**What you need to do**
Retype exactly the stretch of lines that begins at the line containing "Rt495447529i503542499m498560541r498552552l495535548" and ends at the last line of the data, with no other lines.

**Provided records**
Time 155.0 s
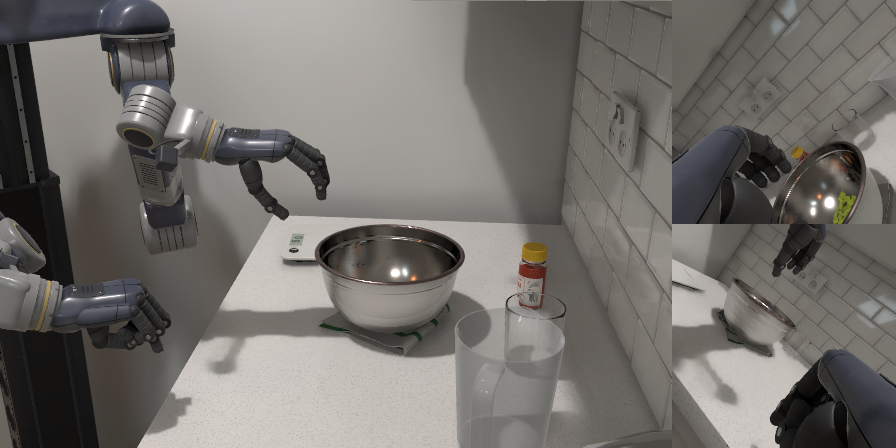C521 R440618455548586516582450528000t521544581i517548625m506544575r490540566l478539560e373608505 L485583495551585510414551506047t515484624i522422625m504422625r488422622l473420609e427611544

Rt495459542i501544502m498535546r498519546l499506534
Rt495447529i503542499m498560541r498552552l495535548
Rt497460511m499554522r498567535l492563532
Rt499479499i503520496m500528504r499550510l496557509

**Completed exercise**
Rt495447529i503542499m498560541r498552552l495535548
Rt497460511m499554522r498567535l492563532
Rt499479499i503520496m500528504r499550510l496557509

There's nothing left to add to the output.